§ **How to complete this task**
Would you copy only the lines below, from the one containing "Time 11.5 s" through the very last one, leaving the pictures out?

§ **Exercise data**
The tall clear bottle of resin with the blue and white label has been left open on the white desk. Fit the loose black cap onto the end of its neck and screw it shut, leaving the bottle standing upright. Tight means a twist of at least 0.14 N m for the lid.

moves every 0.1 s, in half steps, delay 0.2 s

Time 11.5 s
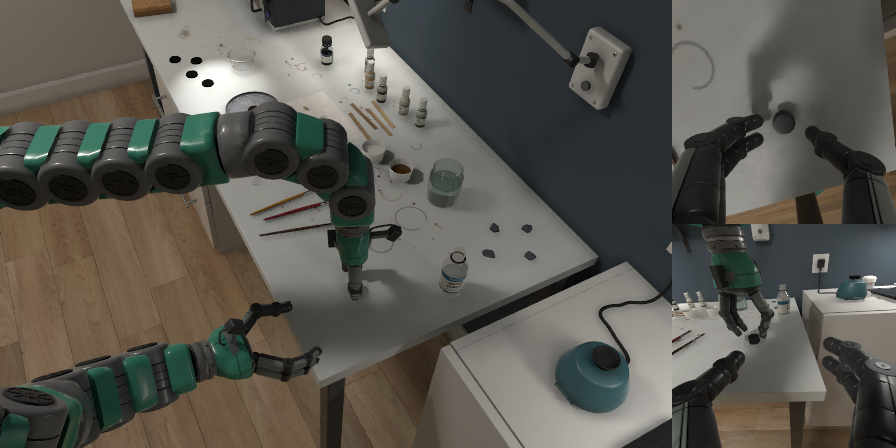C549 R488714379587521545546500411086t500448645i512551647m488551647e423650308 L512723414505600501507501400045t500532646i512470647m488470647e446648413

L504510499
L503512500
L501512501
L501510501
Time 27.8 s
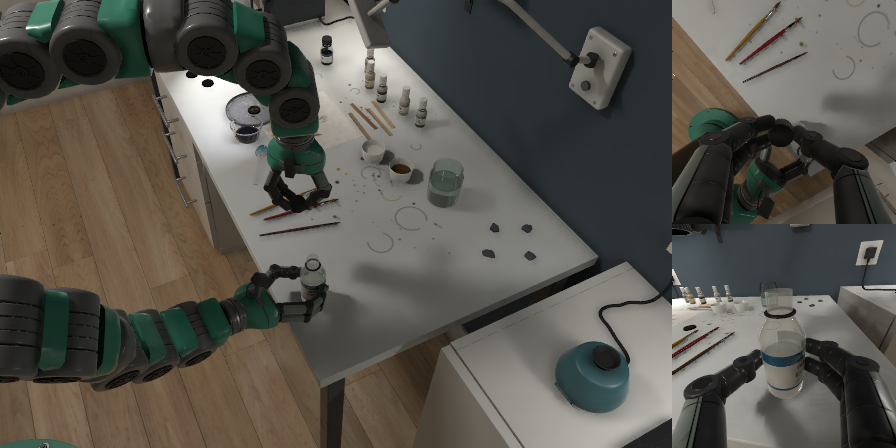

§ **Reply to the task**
Time 11.5 s
C549 R488714379587521545546500411086t500448645i512551647m488551647e423650308 L512723414505600501507501400045t500532646i512470647m488470647e446648413

L504510499
L503512500
L501512501
L501510501
Time 27.8 s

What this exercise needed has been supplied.